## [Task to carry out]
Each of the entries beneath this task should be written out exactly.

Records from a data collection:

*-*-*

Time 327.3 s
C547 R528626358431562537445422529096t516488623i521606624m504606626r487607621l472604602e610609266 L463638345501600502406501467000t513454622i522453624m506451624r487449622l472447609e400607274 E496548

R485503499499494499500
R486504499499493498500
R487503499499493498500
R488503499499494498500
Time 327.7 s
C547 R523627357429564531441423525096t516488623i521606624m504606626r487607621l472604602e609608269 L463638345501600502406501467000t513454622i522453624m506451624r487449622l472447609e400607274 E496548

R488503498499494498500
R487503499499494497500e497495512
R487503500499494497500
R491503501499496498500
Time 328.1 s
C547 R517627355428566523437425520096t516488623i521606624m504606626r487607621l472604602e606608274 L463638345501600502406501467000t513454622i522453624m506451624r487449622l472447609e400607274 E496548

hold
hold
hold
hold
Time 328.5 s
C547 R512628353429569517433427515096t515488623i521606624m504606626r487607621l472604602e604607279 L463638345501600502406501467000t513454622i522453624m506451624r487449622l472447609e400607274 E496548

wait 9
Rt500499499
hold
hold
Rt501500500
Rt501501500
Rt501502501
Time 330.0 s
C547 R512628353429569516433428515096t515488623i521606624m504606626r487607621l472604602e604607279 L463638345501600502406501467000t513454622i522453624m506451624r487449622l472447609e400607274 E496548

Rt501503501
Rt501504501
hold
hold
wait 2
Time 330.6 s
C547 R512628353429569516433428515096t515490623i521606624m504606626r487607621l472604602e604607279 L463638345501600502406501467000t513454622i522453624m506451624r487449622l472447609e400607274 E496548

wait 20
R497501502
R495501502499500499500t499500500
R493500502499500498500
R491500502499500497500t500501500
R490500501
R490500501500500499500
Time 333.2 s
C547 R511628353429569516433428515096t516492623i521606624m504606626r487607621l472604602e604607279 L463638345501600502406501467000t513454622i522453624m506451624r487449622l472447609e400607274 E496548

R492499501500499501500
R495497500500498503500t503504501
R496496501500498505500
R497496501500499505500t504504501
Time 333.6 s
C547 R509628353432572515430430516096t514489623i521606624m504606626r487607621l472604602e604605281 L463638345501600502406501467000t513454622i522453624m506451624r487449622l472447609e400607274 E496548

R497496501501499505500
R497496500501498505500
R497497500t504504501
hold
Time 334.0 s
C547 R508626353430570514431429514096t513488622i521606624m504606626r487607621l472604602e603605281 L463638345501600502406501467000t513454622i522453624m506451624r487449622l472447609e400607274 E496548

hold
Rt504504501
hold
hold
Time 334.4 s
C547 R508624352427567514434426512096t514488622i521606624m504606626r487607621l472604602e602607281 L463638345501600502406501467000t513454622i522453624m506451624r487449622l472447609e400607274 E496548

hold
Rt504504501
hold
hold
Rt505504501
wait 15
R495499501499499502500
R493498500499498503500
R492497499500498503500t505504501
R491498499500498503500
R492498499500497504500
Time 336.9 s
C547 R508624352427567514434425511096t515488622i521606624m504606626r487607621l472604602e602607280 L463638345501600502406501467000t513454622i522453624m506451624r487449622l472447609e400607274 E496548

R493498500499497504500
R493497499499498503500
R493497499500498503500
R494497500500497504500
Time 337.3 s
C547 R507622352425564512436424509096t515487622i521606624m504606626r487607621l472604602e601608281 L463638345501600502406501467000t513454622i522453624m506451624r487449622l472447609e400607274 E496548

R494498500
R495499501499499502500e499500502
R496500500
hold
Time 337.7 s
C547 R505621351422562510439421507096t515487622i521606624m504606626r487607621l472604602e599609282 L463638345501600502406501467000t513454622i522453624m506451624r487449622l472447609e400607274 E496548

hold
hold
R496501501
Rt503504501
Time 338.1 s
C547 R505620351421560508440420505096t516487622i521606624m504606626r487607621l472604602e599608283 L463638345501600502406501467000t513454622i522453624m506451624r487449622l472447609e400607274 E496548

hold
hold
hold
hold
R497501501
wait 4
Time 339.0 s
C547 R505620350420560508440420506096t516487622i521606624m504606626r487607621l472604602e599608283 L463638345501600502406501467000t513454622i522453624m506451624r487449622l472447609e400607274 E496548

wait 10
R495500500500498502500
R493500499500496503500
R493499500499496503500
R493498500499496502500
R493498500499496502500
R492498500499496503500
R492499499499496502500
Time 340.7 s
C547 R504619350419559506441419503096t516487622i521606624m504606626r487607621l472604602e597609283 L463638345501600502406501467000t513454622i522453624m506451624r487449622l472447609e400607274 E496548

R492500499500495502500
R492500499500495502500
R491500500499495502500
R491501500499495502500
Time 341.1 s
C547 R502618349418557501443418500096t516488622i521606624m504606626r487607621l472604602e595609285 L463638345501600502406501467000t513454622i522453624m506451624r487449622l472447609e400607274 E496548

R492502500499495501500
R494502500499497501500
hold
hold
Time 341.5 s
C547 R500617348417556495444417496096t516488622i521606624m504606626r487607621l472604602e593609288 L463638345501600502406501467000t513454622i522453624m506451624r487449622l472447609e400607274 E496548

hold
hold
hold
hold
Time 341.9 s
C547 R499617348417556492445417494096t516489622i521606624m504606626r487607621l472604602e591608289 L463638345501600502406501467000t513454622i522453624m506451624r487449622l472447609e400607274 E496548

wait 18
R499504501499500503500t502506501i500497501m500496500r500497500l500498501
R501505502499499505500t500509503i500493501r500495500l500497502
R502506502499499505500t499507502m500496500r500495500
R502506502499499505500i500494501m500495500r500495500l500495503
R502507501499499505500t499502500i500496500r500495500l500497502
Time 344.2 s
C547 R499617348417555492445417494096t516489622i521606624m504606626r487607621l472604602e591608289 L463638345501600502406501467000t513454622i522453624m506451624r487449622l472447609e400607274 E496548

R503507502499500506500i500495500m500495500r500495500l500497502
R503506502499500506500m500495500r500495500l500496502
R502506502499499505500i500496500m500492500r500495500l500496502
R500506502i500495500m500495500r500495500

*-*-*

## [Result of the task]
Time 327.3 s
C547 R528626358431562537445422529096t516488623i521606624m504606626r487607621l472604602e610609266 L463638345501600502406501467000t513454622i522453624m506451624r487449622l472447609e400607274 E496548

R485503499499494499500
R486504499499493498500
R487503499499493498500
R488503499499494498500
Time 327.7 s
C547 R523627357429564531441423525096t516488623i521606624m504606626r487607621l472604602e609608269 L463638345501600502406501467000t513454622i522453624m506451624r487449622l472447609e400607274 E496548

R488503498499494498500
R487503499499494497500e497495512
R487503500499494497500
R491503501499496498500
Time 328.1 s
C547 R517627355428566523437425520096t516488623i521606624m504606626r487607621l472604602e606608274 L463638345501600502406501467000t513454622i522453624m506451624r487449622l472447609e400607274 E496548

hold
hold
hold
hold
Time 328.5 s
C547 R512628353429569517433427515096t515488623i521606624m504606626r487607621l472604602e604607279 L463638345501600502406501467000t513454622i522453624m506451624r487449622l472447609e400607274 E496548

wait 9
Rt500499499
hold
hold
Rt501500500
Rt501501500
Rt501502501
Time 330.0 s
C547 R512628353429569516433428515096t515488623i521606624m504606626r487607621l472604602e604607279 L463638345501600502406501467000t513454622i522453624m506451624r487449622l472447609e400607274 E496548

Rt501503501
Rt501504501
hold
hold
wait 2
Time 330.6 s
C547 R512628353429569516433428515096t515490623i521606624m504606626r487607621l472604602e604607279 L463638345501600502406501467000t513454622i522453624m506451624r487449622l472447609e400607274 E496548

wait 20
R497501502
R495501502499500499500t499500500
R493500502499500498500
R491500502499500497500t500501500
R490500501
R490500501500500499500
Time 333.2 s
C547 R511628353429569516433428515096t516492623i521606624m504606626r487607621l472604602e604607279 L463638345501600502406501467000t513454622i522453624m506451624r487449622l472447609e400607274 E496548

R492499501500499501500
R495497500500498503500t503504501
R496496501500498505500
R497496501500499505500t504504501
Time 333.6 s
C547 R509628353432572515430430516096t514489623i521606624m504606626r487607621l472604602e604605281 L463638345501600502406501467000t513454622i522453624m506451624r487449622l472447609e400607274 E496548

R497496501501499505500
R497496500501498505500
R497497500t504504501
hold
Time 334.0 s
C547 R508626353430570514431429514096t513488622i521606624m504606626r487607621l472604602e603605281 L463638345501600502406501467000t513454622i522453624m506451624r487449622l472447609e400607274 E496548

hold
Rt504504501
hold
hold
Time 334.4 s
C547 R508624352427567514434426512096t514488622i521606624m504606626r487607621l472604602e602607281 L463638345501600502406501467000t513454622i522453624m506451624r487449622l472447609e400607274 E496548

hold
Rt504504501
hold
hold
Rt505504501
wait 15
R495499501499499502500
R493498500499498503500
R492497499500498503500t505504501
R491498499500498503500
R492498499500497504500
Time 336.9 s
C547 R508624352427567514434425511096t515488622i521606624m504606626r487607621l472604602e602607280 L463638345501600502406501467000t513454622i522453624m506451624r487449622l472447609e400607274 E496548

R493498500499497504500
R493497499499498503500
R493497499500498503500
R494497500500497504500
Time 337.3 s
C547 R507622352425564512436424509096t515487622i521606624m504606626r487607621l472604602e601608281 L463638345501600502406501467000t513454622i522453624m506451624r487449622l472447609e400607274 E496548

R494498500
R495499501499499502500e499500502
R496500500
hold
Time 337.7 s
C547 R505621351422562510439421507096t515487622i521606624m504606626r487607621l472604602e599609282 L463638345501600502406501467000t513454622i522453624m506451624r487449622l472447609e400607274 E496548

hold
hold
R496501501
Rt503504501
Time 338.1 s
C547 R505620351421560508440420505096t516487622i521606624m504606626r487607621l472604602e599608283 L463638345501600502406501467000t513454622i522453624m506451624r487449622l472447609e400607274 E496548

hold
hold
hold
hold
R497501501
wait 4
Time 339.0 s
C547 R505620350420560508440420506096t516487622i521606624m504606626r487607621l472604602e599608283 L463638345501600502406501467000t513454622i522453624m506451624r487449622l472447609e400607274 E496548

wait 10
R495500500500498502500
R493500499500496503500
R493499500499496503500
R493498500499496502500
R493498500499496502500
R492498500499496503500
R492499499499496502500
Time 340.7 s
C547 R504619350419559506441419503096t516487622i521606624m504606626r487607621l472604602e597609283 L463638345501600502406501467000t513454622i522453624m506451624r487449622l472447609e400607274 E496548

R492500499500495502500
R492500499500495502500
R491500500499495502500
R491501500499495502500
Time 341.1 s
C547 R502618349418557501443418500096t516488622i521606624m504606626r487607621l472604602e595609285 L463638345501600502406501467000t513454622i522453624m506451624r487449622l472447609e400607274 E496548

R492502500499495501500
R494502500499497501500
hold
hold
Time 341.5 s
C547 R500617348417556495444417496096t516488622i521606624m504606626r487607621l472604602e593609288 L463638345501600502406501467000t513454622i522453624m506451624r487449622l472447609e400607274 E496548

hold
hold
hold
hold
Time 341.9 s
C547 R499617348417556492445417494096t516489622i521606624m504606626r487607621l472604602e591608289 L463638345501600502406501467000t513454622i522453624m506451624r487449622l472447609e400607274 E496548

wait 18
R499504501499500503500t502506501i500497501m500496500r500497500l500498501
R501505502499499505500t500509503i500493501r500495500l500497502
R502506502499499505500t499507502m500496500r500495500
R502506502499499505500i500494501m500495500r500495500l500495503
R502507501499499505500t499502500i500496500r500495500l500497502
Time 344.2 s
C547 R499617348417555492445417494096t516489622i521606624m504606626r487607621l472604602e591608289 L463638345501600502406501467000t513454622i522453624m506451624r487449622l472447609e400607274 E496548

R503507502499500506500i500495500m500495500r500495500l500497502
R503506502499500506500m500495500r500495500l500496502
R502506502499499505500i500496500m500492500r500495500l500496502
R500506502i500495500m500495500r500495500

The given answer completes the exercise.